Ammu wondered at the transparency of that kiss.  It was a clear-as-glass kiss. Unclouded by passion or desire - that pair of dogs that sleep so soundly inside children, waiting for them to grow up. It was a kiss that demanded no kiss-back.
...

And from The Book of Evidence:

It was that abstracted, mildly dissatisfied air which first drew my attention to her. She was not nice, she was not good. She suited me.

...

We understood each other, yes, but that did not mean we knew each other, or wanted to. How would we have maintained that unselfconscious grace that was so important to us both, if we had not also maintained the essential secretness of our inner selves?

...

It is just that I do not believe that such moments mean anything - or any other moments, for that matter. They have significance, apparently. They may even have value of some sort. But they do not mean anything.

...

I have never really gotten used to being on this earth.  Sometimes I think our presence here is due to a cosmic blunder, that we were meant for another planet altogether, with other arrangements, and other laws, and other, grimmer skies. I try to imagine it, our true place, off on the far side of the galaxy, whirling and whirling. And the ones who were meant for here, are they out there, baffled and homesick, like us? No, they would have become extinct long ago. how could they survive, these gentle earthlings, in a world that was made to contain us?

...

The question is wrong, that's the trouble. It assumes that actions are determined by volition, deliberate thought, a careful weighing-up of facts, all that puppet-show twitching which passes for consciousness.

...

Monday morning. Ah, Monday morning. The ashen light, the noise, the sense of pointless but compulsory haste. I think it will be Monday morning when I am received in Hell.

...

The Book of Evidence

When the cover of a book describes it as "an astonishing, disturbing little novel that might have been coughed up from hell" you do start to wonder what you're getting into.

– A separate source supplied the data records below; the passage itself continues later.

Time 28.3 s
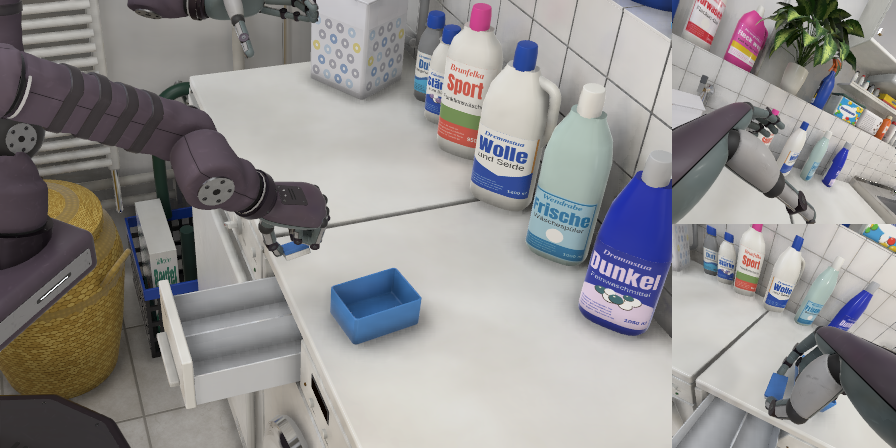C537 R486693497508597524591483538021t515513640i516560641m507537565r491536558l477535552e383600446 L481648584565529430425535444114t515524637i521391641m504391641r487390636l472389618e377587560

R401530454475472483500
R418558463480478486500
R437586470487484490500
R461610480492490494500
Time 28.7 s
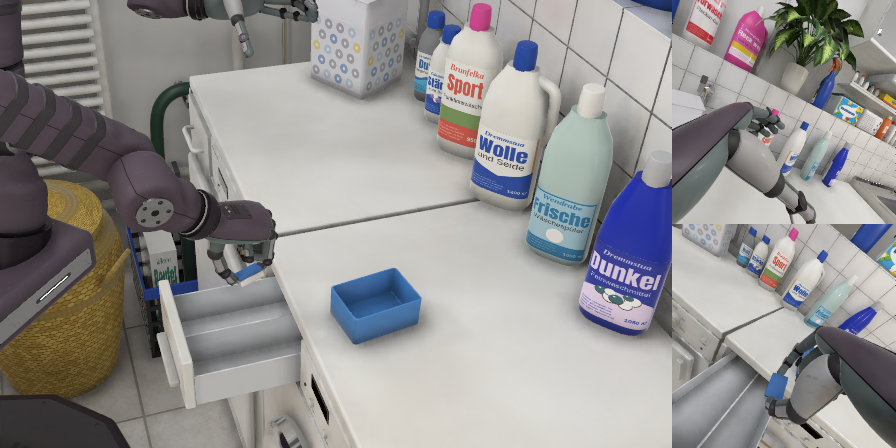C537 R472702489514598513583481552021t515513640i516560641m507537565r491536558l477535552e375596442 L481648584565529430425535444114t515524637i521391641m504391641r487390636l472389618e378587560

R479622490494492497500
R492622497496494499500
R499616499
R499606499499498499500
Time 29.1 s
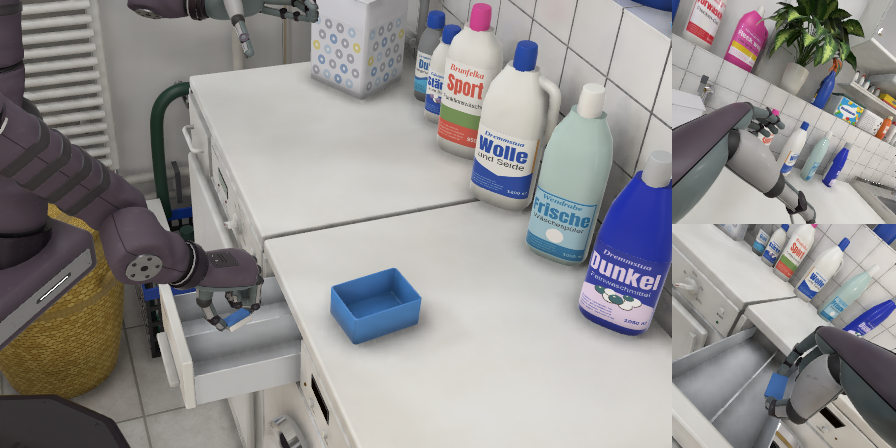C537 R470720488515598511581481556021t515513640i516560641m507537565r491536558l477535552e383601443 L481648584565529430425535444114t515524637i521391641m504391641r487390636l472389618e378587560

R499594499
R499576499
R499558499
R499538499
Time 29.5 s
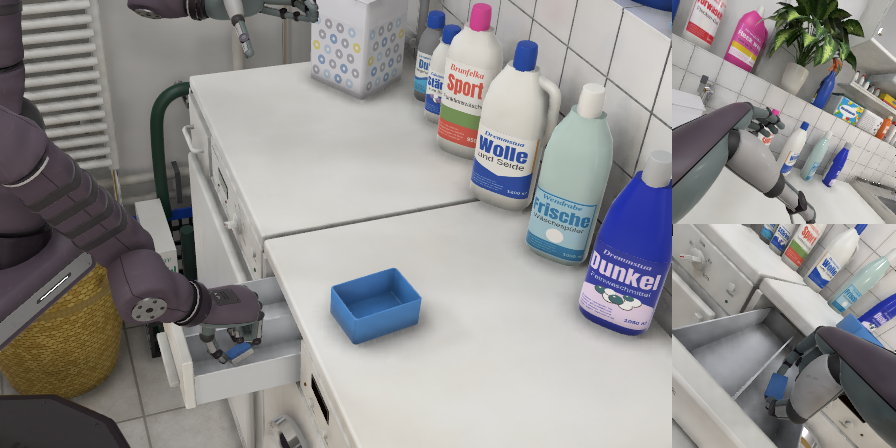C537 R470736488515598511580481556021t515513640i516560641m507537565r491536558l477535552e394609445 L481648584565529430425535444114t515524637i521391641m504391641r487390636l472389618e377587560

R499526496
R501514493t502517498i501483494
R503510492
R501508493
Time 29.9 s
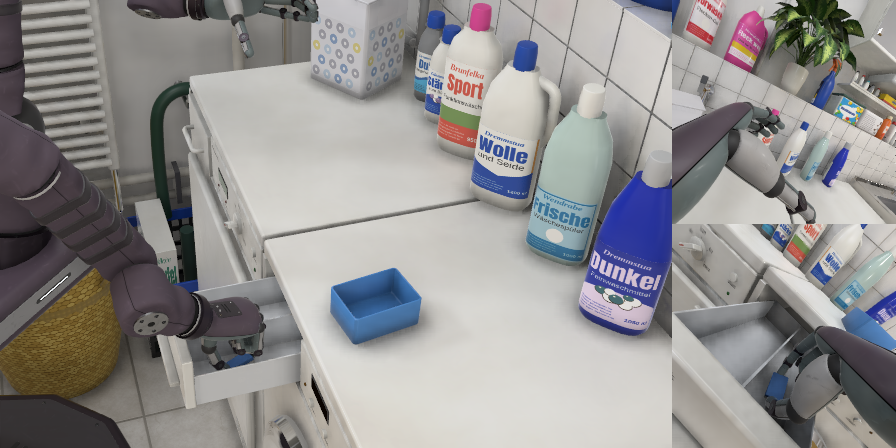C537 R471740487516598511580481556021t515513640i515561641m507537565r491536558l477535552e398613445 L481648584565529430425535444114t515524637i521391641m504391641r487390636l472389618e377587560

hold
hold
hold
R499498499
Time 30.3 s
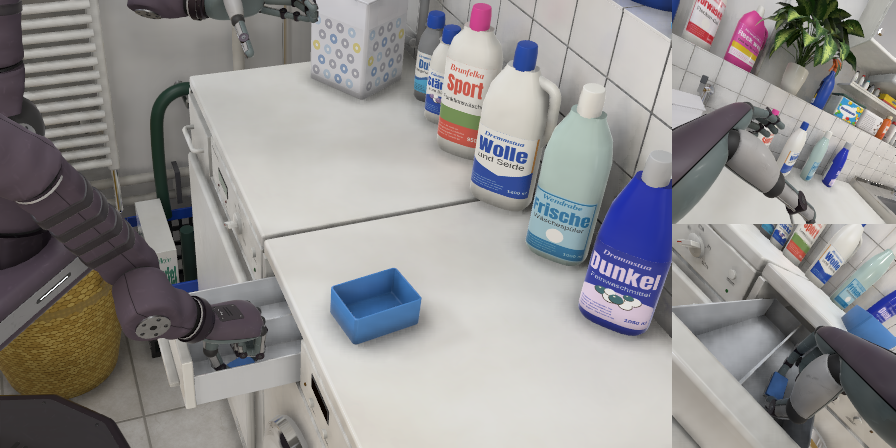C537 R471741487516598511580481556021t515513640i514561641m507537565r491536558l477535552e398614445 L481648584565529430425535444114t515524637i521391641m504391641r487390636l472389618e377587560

But for the most part, The Book of Evidence is a psychological study that looks at evil and how society addresses it.  And this look - accomplished by living inside the head of a nut case who ends up committing a murder - makes for an uncomfortable read.  You realize very quickly that the narrator is a pompous self-centered delusional windbag and you don't want to spend time with him but that's the only way to get to the end.

All that notwithstanding, this is a great book.  The author can run circles around the English language. He has the greatest descriptions of light and mood.  And questioning that inner dead space in all of us.  Haven't we all wanted to stop playing by the rules of society at some point?  Well, Freddie just does, and unsurprisingly, things don't go well for him.  And then he tries to figure out how to make it up and - dare we say, shows a glimmer of humanity after all?

Final call:





Some folks compare Banville to Nabokov because of the unlikeable first person narrators. Banville is far more approachable - give him a chance.